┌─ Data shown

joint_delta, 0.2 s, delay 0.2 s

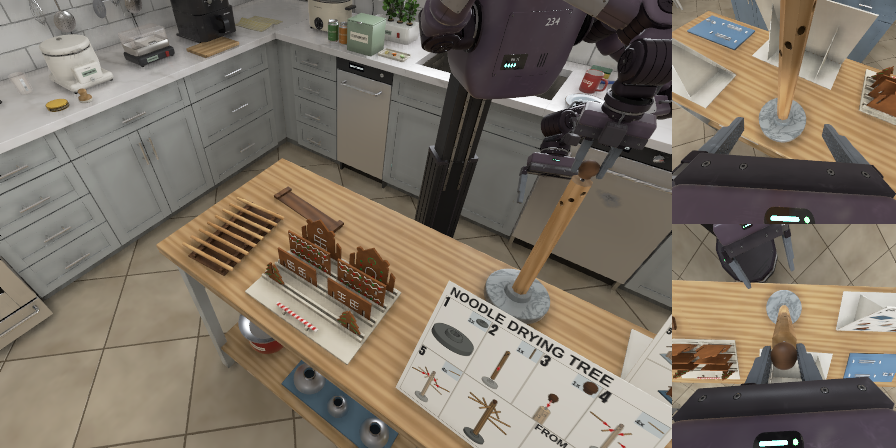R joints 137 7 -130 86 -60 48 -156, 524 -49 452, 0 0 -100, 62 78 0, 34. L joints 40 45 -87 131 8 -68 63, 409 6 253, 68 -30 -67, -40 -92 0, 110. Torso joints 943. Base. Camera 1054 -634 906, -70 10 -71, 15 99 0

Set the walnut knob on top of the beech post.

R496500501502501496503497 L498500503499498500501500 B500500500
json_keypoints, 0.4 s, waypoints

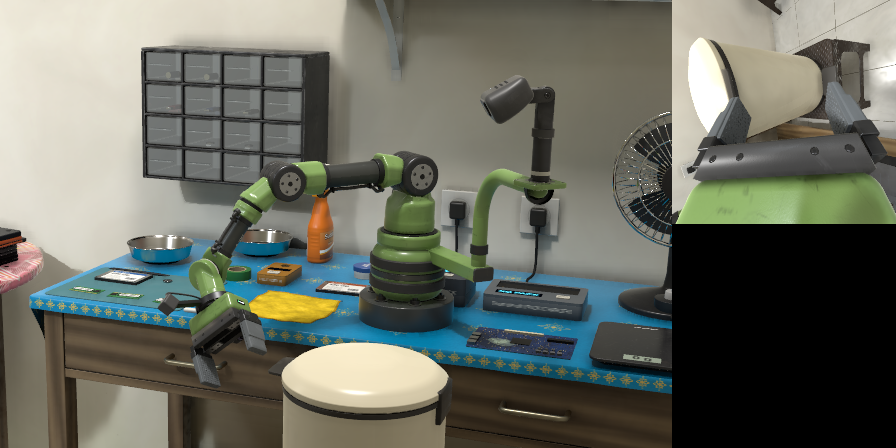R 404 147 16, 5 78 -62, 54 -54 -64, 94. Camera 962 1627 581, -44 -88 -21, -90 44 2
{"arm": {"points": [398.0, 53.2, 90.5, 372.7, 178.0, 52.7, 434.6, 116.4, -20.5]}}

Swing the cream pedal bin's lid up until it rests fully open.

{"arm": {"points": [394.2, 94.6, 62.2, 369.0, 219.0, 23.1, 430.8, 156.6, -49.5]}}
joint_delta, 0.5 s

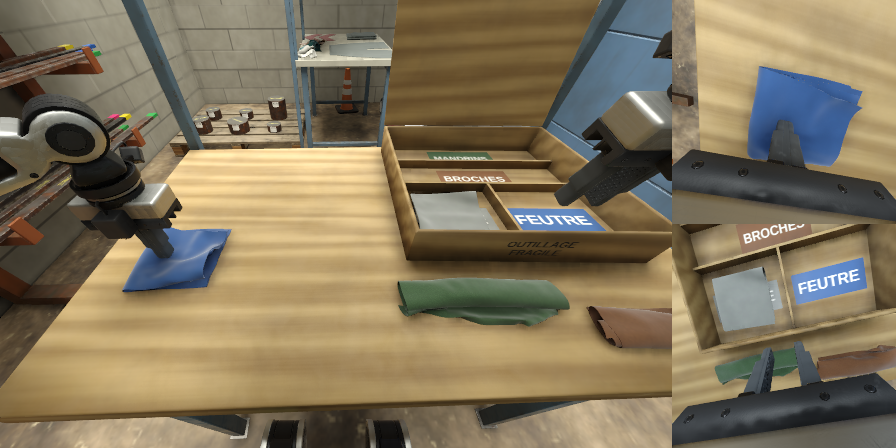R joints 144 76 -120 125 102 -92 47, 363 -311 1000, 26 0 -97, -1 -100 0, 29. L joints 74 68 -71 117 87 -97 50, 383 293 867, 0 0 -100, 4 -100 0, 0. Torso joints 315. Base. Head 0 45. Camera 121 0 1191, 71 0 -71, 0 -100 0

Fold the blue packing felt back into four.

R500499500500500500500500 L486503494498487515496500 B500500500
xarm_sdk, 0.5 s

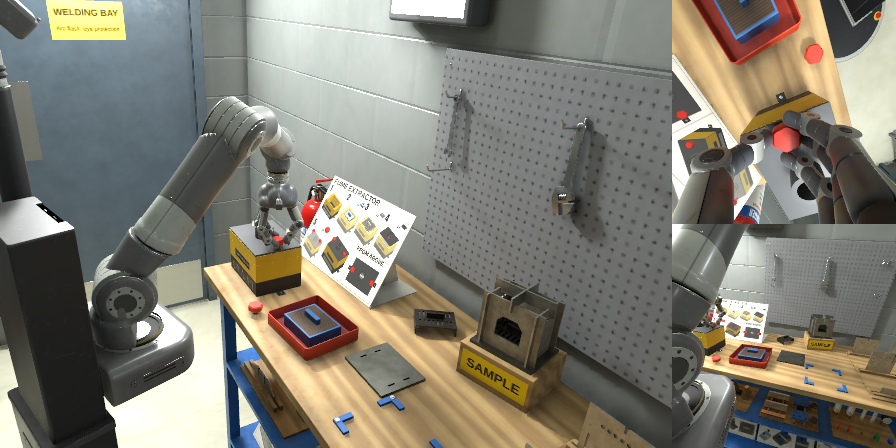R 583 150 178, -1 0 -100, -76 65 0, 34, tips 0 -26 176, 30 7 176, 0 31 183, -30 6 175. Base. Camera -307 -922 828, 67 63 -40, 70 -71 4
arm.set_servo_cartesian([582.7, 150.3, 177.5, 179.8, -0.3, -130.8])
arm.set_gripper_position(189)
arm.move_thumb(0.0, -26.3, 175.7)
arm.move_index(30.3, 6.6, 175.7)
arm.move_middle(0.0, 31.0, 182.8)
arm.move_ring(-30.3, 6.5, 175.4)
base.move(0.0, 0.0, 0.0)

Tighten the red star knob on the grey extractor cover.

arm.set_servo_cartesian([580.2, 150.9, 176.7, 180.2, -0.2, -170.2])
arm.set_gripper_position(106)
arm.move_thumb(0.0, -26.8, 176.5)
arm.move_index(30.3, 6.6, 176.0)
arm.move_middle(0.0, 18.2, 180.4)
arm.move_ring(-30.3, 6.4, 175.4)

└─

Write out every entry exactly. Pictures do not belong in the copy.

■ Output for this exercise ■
joint_delta, 0.2 s, delay 0.2 s

R joints 137 7 -130 86 -60 48 -156, 524 -49 452, 0 0 -100, 62 78 0, 34. L joints 40 45 -87 131 8 -68 63, 409 6 253, 68 -30 -67, -40 -92 0, 110. Torso joints 943. Base. Camera 1054 -634 906, -70 10 -71, 15 99 0

Set the walnut knob on top of the beech post.

R496500501502501496503497 L498500503499498500501500 B500500500
json_keypoints, 0.4 s, waypoints

R 404 147 16, 5 78 -62, 54 -54 -64, 94. Camera 962 1627 581, -44 -88 -21, -90 44 2
{"arm": {"points": [398.0, 53.2, 90.5, 372.7, 178.0, 52.7, 434.6, 116.4, -20.5]}}

Swing the cream pedal bin's lid up until it rests fully open.

{"arm": {"points": [394.2, 94.6, 62.2, 369.0, 219.0, 23.1, 430.8, 156.6, -49.5]}}
joint_delta, 0.5 s

R joints 144 76 -120 125 102 -92 47, 363 -311 1000, 26 0 -97, -1 -100 0, 29. L joints 74 68 -71 117 87 -97 50, 383 293 867, 0 0 -100, 4 -100 0, 0. Torso joints 315. Base. Head 0 45. Camera 121 0 1191, 71 0 -71, 0 -100 0

Fold the blue packing felt back into four.

R500499500500500500500500 L486503494498487515496500 B500500500
xarm_sdk, 0.5 s

R 583 150 178, -1 0 -100, -76 65 0, 34, tips 0 -26 176, 30 7 176, 0 31 183, -30 6 175. Base. Camera -307 -922 828, 67 63 -40, 70 -71 4
arm.set_servo_cartesian([582.7, 150.3, 177.5, 179.8, -0.3, -130.8])
arm.set_gripper_position(189)
arm.move_thumb(0.0, -26.3, 175.7)
arm.move_index(30.3, 6.6, 175.7)
arm.move_middle(0.0, 31.0, 182.8)
arm.move_ring(-30.3, 6.5, 175.4)
base.move(0.0, 0.0, 0.0)

Tighten the red star knob on the grey extractor cover.

arm.set_servo_cartesian([580.2, 150.9, 176.7, 180.2, -0.2, -170.2])
arm.set_gripper_position(106)
arm.move_thumb(0.0, -26.8, 176.5)
arm.move_index(30.3, 6.6, 176.0)
arm.move_middle(0.0, 18.2, 180.4)
arm.move_ring(-30.3, 6.4, 175.4)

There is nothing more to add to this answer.